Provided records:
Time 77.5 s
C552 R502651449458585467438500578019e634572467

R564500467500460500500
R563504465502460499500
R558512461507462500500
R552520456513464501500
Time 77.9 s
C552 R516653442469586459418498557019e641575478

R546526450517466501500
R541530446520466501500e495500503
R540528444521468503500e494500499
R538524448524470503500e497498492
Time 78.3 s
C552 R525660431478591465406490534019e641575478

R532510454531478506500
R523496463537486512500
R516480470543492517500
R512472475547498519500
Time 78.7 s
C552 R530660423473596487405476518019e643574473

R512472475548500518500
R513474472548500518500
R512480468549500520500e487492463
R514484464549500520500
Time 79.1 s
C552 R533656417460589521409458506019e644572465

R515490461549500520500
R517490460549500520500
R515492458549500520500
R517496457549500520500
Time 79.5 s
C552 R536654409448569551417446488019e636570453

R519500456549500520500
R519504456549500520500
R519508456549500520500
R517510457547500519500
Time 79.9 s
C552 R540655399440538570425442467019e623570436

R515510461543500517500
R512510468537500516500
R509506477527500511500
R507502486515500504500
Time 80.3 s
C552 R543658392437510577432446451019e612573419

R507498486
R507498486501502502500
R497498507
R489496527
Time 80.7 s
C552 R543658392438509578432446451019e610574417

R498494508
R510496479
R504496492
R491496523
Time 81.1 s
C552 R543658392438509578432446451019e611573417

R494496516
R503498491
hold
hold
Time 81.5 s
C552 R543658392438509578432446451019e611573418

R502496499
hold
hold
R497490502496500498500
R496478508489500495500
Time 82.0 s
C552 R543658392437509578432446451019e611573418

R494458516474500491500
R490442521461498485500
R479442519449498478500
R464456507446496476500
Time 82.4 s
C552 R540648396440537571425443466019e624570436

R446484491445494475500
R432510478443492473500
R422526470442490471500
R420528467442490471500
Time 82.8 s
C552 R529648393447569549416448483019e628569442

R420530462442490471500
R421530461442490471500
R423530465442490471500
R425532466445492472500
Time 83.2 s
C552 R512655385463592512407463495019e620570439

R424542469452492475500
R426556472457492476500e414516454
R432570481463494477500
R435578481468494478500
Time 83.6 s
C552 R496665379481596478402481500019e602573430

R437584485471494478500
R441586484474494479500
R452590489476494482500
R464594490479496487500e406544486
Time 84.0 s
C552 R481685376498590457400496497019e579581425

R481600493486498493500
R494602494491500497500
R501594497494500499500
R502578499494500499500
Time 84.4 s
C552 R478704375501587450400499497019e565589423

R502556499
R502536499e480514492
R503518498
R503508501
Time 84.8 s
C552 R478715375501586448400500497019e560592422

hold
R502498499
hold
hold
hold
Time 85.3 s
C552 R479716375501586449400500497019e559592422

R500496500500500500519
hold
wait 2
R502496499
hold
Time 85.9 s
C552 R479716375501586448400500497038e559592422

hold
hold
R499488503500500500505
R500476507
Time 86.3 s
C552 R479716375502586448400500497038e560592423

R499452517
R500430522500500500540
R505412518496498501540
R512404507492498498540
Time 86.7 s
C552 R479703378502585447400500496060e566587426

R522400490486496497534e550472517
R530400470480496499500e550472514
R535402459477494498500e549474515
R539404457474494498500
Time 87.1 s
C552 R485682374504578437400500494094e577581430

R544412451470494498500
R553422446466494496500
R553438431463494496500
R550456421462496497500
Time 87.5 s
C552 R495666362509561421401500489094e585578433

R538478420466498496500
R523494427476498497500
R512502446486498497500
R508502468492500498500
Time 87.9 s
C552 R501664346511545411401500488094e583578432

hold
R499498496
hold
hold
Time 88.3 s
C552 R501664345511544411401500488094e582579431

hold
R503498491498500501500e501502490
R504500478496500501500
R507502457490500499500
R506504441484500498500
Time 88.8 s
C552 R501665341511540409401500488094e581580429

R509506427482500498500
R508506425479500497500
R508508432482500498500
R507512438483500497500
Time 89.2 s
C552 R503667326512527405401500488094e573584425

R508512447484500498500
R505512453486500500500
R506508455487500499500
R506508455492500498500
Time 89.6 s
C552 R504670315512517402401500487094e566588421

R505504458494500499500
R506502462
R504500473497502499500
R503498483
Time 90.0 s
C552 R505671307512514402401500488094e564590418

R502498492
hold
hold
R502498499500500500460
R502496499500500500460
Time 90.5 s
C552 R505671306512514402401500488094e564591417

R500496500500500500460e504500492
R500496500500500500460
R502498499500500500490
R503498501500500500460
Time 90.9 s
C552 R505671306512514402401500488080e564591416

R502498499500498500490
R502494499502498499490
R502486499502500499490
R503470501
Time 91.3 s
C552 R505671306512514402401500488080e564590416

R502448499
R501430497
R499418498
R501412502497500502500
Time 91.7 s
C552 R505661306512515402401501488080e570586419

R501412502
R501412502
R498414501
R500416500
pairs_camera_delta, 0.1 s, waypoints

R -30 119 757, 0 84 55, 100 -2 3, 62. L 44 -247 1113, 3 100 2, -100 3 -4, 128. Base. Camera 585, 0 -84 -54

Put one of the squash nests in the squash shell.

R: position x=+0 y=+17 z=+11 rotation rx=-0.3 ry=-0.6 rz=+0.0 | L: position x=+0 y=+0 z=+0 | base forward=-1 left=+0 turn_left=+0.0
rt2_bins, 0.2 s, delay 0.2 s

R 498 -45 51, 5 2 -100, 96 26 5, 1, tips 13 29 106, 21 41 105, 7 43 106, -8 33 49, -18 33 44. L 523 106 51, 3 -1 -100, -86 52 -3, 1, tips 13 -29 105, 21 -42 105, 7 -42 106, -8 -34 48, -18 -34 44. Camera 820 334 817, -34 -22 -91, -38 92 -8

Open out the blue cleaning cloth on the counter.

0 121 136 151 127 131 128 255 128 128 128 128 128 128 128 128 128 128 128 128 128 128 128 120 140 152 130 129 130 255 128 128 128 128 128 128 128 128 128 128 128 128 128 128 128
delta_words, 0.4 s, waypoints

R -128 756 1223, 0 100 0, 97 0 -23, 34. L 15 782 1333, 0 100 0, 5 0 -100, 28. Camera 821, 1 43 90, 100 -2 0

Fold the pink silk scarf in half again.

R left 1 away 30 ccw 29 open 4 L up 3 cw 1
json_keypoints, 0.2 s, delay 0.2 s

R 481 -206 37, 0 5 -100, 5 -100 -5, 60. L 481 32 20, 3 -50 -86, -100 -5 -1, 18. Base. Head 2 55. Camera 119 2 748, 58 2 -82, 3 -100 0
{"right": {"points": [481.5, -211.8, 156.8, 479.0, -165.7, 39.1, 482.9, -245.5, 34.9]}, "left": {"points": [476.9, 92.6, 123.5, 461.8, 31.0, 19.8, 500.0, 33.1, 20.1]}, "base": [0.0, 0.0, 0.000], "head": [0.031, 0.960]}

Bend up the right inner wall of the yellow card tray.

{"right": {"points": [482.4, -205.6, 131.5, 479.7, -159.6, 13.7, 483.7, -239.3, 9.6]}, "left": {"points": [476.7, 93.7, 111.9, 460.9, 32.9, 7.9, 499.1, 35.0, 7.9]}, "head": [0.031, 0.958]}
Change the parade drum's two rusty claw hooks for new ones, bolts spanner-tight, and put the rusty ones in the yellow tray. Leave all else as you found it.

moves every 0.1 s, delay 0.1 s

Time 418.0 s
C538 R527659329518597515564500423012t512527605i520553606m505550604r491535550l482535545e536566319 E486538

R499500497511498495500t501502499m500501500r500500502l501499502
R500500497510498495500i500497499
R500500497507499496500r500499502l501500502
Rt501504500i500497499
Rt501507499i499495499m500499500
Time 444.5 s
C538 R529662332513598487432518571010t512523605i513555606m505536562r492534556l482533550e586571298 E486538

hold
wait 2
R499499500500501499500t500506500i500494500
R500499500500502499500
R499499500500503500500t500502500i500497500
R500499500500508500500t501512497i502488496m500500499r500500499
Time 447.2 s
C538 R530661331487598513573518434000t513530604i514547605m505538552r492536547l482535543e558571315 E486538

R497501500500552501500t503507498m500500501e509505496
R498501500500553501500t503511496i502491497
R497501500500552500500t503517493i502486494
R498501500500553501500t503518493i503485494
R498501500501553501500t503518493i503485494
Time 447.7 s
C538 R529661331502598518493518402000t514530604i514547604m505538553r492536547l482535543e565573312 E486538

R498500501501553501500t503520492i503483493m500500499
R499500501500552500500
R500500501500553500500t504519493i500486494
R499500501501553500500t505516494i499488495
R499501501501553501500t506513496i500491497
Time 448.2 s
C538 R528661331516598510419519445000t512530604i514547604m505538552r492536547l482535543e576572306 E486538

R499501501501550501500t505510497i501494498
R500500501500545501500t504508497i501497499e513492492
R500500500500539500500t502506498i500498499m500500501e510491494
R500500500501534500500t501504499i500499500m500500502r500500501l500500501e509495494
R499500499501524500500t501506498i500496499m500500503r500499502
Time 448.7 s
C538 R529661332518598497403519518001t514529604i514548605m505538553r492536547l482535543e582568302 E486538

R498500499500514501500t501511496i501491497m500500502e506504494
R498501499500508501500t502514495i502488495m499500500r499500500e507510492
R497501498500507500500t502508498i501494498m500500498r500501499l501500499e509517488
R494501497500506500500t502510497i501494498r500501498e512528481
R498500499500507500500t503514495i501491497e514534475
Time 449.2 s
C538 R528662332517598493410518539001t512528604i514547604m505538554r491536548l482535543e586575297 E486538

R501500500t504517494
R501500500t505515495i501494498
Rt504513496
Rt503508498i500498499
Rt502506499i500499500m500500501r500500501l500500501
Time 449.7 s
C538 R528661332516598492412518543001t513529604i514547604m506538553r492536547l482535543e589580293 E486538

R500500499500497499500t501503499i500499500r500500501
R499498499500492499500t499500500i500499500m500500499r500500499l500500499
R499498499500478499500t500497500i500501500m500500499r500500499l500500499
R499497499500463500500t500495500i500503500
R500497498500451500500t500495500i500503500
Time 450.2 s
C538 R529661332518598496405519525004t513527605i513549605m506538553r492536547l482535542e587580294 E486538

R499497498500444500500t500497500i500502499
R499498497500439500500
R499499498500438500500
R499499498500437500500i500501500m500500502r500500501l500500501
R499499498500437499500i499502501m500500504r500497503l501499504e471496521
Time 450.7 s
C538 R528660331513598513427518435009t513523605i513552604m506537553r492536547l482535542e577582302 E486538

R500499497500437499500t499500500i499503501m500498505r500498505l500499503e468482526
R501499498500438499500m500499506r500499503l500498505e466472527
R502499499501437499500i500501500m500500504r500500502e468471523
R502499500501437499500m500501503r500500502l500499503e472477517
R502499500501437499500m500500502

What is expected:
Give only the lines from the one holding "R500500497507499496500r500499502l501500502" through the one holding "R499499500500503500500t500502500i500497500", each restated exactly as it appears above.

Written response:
R500500497507499496500r500499502l501500502
Rt501504500i500497499
Rt501507499i499495499m500499500
Time 444.5 s
C538 R529662332513598487432518571010t512523605i513555606m505536562r492534556l482533550e586571298 E486538

hold
wait 2
R499499500500501499500t500506500i500494500
R500499500500502499500
R499499500500503500500t500502500i500497500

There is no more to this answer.